Volumetric motion quantification by 3D velocity encoded MRI

Summary

It is objective to show the feasibility of volumetric velocity-encoded MRI (3D-TPM) to derive velocity based motion quantification parameters.

Background

About 30% of patients treated with cardiac resynchronization therapy (CRT) do not benefit from the procedure. The introduction of quantitative parameters for selection of patients appears mandatory. However, parameters based on 2D imaging techniques may be less reproducible caused by rapid changes of the motion pattern along the cardiac axis.

Methods

12 volunteers (26±7 years) and 2 patients (46, DCM/29, LBBB) were investigated at a 3T whole body MR scanner (Achieva, Philips) with a 32 channel cardiac coil. A 3D black blood velocity encoded navigated segmented gradient echo sequence (3D-TPM) was applied for whole heart coverage. The acquisition parameters were: FOV=3802mm2, isotropic resolution of 3x3x3mm3, FOV in through-plane direction =63mm in healthy volunteers (this FOV was increased in patients due to their enlarged heart corresponding to the distance between basis and apex), acquisition matrix =128x124, TR/TE=7.1ms/4.9ms, flip angle =15°, SENSE =4, nominal scan duration =15:30 minutes, 3 k-lines per segment, phase interval =37.3ms and 25 cardiac phases for 60bpm. The acquisition of the whole heart data was split into 3 chunks to ensure sufficient black blood contrast.

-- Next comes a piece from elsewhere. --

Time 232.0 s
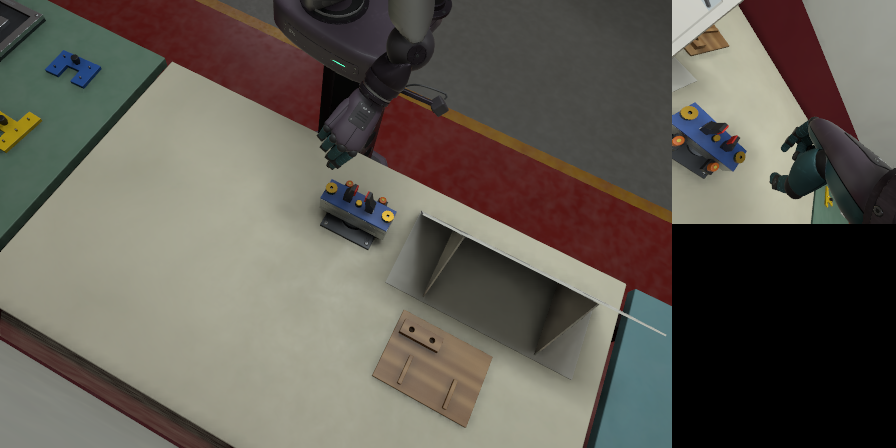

From the 3D-TPM data, the following parameters were evaluated: longitudinal and radial standard deviation of time to peak systolic and diastolic velocities SD(TTPl,sys), SD(TTPl,dias), SD(TTPr,sys), SD(TTPr,dias)[1], the mean radial, circumferential and longitudinal asynchrony correlation coefficient over all cardiac segments (ACC)[2], the longitudinal and radial velocity range Δvl = vl,max-vl,min, Δvr = vr,max-vr,min and the new parameter temporal uniformity of velocity (TUV) in radial, longitudinal and circumferential direction, which was defined analogously to the temporal uniformity of strain defined in [3, 4].

Results

Figure 1 shows the 3D velocity over time curves exemplarily for one volunteer and patient 2 with proven asynchrony. A clearly modified motion pattern with reduced peak velocities can be appreciated as well as the large variation of the motion curve along the heart axes in the volunteer. Table 1 contains the motion quantification parameter evaluation based on 3D-TPM data as mean ± standard deviation for the volunteer group and the patients. The mean ACC over all segments is decreased and the velocity ranges and TUV are decreased in the patients compared to healthy volunteers. SD(TTPsys,r) is increased in case of asynchrony.

Figure 1
figure1

Velocity over time curves resulting from 3D TPM data exemplarily for one volunteer and one patient with LBBB and asynchrony.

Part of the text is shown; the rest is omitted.